Plus de 700 pages, le récit politico-stratégique de John Prados sur le conflit vietnamien ne se lira pas en une heure. D'autant moins que celui-ci présente nombre de complications aussi bien sur le fond, mais surtout sur la forme.
Disons le d'emblée, si vous êtes anglophone, mieux vaut se procurer la version originale. La traduction proposée n'est pas mauvaise, mais vraiment très "lourde" avec nombre de tournures de phrases et de vocabulaire loin d'être peaufinés ou optimisés (surtout sur des termes assez techniques, notamment militaires) ce qui donne une lecture parfois fastidieuse avec un effort de réflexion supplémentaire là où une lecture "dans le texte" serait certainement plus simple.
Ensuite l'auteur prend parfois des chemins rédactionnels assez tortueux et sans crier gare, on passe ainsi de la politique intérieure américaine à la politique sud-vietnamienne pour revenir subitement sur des décisions stratégico-opérationnelles aussi bien de la part des agences gouvernementales que du MACV (Commandement américain au Vitenam) sur place.
On a ainsi aucun résumé chronologique en annexe, ce qui aurait été bien utile pour suivre les fils, souvent parallèles, des nominations/élections/prise de pouvoir entre les différents acteurs. Là faut bien suivre au risque de perdre.
Sur le fond, le livre est clairement américano-centré avec notamment un effet loupe sur le mouvement anti-guerre (auquel l'auteur a milité à l'époque), ce n'est pas rédhibitoire, loin de là, mais vient ajouter à la confusion. On regrettera l'absence de vision un peu plus élargie.
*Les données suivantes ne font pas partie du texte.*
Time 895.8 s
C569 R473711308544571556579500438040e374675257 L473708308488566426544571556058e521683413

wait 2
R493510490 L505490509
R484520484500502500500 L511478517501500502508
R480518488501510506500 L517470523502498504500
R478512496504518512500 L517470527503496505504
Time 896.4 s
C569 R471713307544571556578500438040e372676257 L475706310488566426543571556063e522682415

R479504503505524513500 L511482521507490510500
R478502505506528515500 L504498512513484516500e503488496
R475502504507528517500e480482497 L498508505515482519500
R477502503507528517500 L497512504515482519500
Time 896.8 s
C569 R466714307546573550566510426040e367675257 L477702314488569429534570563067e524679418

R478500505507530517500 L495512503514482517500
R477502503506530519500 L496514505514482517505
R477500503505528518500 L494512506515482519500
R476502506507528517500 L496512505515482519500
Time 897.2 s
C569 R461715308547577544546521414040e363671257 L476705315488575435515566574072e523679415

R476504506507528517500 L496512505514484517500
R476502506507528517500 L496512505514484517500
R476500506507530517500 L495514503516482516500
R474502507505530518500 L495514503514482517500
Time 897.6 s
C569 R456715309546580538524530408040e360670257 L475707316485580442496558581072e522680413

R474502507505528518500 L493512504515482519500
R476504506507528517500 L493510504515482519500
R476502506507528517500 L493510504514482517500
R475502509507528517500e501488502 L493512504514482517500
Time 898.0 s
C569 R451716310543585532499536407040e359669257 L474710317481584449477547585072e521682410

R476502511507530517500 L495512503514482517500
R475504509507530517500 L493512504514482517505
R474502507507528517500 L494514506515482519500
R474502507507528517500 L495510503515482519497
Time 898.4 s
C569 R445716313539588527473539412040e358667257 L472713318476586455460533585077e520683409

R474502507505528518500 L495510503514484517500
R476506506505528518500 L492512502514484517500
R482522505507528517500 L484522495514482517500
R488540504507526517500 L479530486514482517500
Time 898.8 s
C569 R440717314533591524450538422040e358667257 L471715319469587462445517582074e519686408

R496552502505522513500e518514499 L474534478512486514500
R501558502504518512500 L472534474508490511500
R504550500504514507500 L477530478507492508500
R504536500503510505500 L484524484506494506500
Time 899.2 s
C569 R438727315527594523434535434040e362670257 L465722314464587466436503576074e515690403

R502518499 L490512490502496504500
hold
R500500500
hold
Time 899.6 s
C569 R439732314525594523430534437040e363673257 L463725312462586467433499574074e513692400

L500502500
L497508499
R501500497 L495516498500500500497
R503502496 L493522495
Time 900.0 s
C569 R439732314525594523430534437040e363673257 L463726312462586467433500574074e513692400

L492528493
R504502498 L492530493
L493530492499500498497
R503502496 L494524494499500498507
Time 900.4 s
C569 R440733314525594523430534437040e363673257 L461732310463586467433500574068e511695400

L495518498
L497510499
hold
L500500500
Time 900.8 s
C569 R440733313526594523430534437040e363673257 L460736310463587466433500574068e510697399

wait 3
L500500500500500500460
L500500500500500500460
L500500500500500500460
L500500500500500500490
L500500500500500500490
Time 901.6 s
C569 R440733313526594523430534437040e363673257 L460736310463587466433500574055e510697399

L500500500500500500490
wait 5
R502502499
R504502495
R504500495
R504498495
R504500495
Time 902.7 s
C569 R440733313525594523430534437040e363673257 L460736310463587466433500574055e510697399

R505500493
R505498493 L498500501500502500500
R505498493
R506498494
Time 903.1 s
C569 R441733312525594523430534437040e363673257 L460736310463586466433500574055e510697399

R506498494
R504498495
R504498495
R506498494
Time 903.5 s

Le conflit indochinois français est ainsi analysé, mais passe à côté des problèmes intérieurs propres à la France, le résumant parfois à l'absence d'appui de la part des USA. Si le point de vue de Hanoï n'est que peu évoqué, c'est surtout par l'absence de sources directes de la part de l'auteur, je pense.
Je regrette surtout des analyses trop succinctes de l'élargissement du conflit au Laos et au Cambodge, ces deux pays ayant subi de plein fouet les conséquences du conflit vietnamien, l'analyse plus poussée de cet impact aurait été la bienvenue. Notamment sur l'immobilisme occidental face à la tragédie cambodgienne (la nécessité de passer alors par le Congrès pour toute décision en rapport avec l'Asie du Sud-Est à compter du début des années 70 a probablement dissuadé toute évocation d'intervention US nouvelle dans la zone).
Néanmoins, sur le fond, le livre se distingue par une analyse politico-stratégique poussée du conflit, de ses origines, de son pilotage et de ses errements. Analyse aussi bien sur le plan de la politique intérieure américaine, sur la politique intérieure sud-vietnamienne et bien sûr du pilotage du conflit lui-même, notamment par le MACV et département d'Etat (MacNamara et Kissinger en tête).
On s'affranchit donc d'une vision ras du casque souvent ressassée pour ce conflit et on plonge vraiment dans le bourbier politique vietnamien.
On ne sera pas forcément d'accord avec tout, notamment le raccourci vis à vis du conflit irakien contemporain à la publication du bouquin, mais les conclusions proposées sont pertinentes: les USA n'ont jamais eu les moyens stratégiques de faire monter les enchères au Vietnam et n'en ont d'ailleurs jamais eu l'intention tant le conflit s'avérait intrinsèquement secondaire dans le cadre de la guerre froide. Pourquoi alors s'être obstiné sur place, là est tout l'intérêt de ce livre, de nous dévoiler la mécanique absurde, mais finalement implacable de la politique extérieure américaine de l'époque.
Rien que pour cela, la qualité du travail de fond apportée à sa rédaction, ce livre vaut sa lecture pour toute personne intéressée par le sujet.